I've been avoiding this blog for awhile. We left for a short trip to NC on Wednesday night and I felt funny. By Friday night, I was bleeding. Scared and 10 hours from home, I called the doctor who assured me there was nothing I did or nothing I could do. We set up a scan for Monday morning. I knew Saturday that something was not right. I no longer "felt pregnant".
Still, we cried and hoped that our sweet baby was okay. I hoped that we would see a strong, healthy 8 week old fetus on the screen and my fears would go away.
Yesterday morning I said good-bye. We were on the highway on our way to the doctor and I knew. I knew, just like with my daughter in 2009, that my baby has gotten its wings. I told my baby that I loved her and it was okay.

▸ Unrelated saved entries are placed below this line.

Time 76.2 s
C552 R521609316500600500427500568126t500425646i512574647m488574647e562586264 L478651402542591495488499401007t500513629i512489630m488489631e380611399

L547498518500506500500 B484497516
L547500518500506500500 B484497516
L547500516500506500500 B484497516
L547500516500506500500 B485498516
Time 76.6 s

They got me in right away, and the ultrasound confirmed what I already knew. My baby was a perfectly formed 8 week fetus, with no heartbeat. Our sweet baby was gone.

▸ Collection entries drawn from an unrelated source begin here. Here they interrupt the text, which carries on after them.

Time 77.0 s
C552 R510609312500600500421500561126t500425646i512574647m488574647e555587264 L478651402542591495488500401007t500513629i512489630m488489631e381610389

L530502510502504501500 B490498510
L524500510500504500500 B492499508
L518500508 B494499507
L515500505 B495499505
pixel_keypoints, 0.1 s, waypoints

The doctor immediately went into "best outcome possible" mode and scheduled the D&C right away giving us the best possible outcome for pathology. I feel weird that my baby was taken out of me and sent to a lab for tests. I almost feel guilty that I just sent her away like that. But I know deep down I didn't send my baby, because my baby is in heaven with her sister.
I decided on a name today. We've named her "Baby Kaya", which means "child of wisdom". My hope is that Baby Kaya's brief life gives us the gift of knowledge so that this never happens again. My hope is that the "good" to come from this precious gift I've been given is the answers to questions that haven't been answered so far on this journey.

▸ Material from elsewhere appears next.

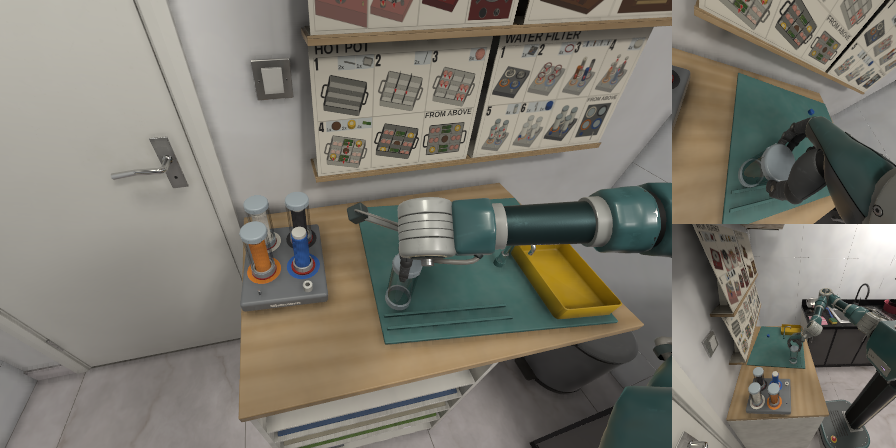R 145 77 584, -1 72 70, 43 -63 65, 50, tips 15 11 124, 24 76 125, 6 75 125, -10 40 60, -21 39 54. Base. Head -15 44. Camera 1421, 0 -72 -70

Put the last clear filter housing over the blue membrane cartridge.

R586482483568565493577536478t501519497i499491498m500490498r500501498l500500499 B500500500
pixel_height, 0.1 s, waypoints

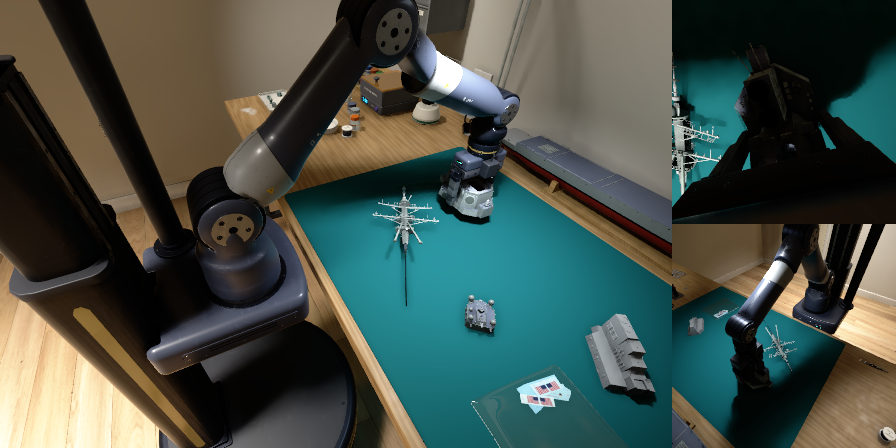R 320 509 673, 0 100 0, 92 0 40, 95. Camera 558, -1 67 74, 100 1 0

I keep thinking about the book, "Heaven is for Real". I read it over the summer in about 3 hours. The entire time I had goosebumps. I hope and pray that Daya (my daughter I lost in 2009) has found Kaya and they are together. That they are happy and they take care of each other. I hope they both know how much I love and miss them and wish they could both be here with me. I hope they know how thankful I am for their lives and the gifts they've given me.
Physically, I'm fine. I've had little pain. Emotionally, I'm completely empty. I apologized to DH for not being a good wife or friend lately. I found this while looking at help with grief tonight and posted it on my facebook for my close friends to see:
"Dear Friend,
Please be patient with me; I need to grieve in my own way and in my own time. Please don't take away my grief or try to fix my pain. The best thing you can do is listen to me and let me cry on your shoulder. Don't be afraid to cry with me. Your tears will tell me how much you care. Please forgive me if I seem insensitive to your problems. I feel depleted and drained, like an empty vessel, with nothing left to give. Please let me express my feelings and talk about my memories. Please understand why I must turn a deaf ear to criticism or tired cliche'."
I've been down this road so many times, but honestly, I don't know what to expect. I feel like a professional griever. But this seems to different. For the first time in a long time I don't know where my journey is going next.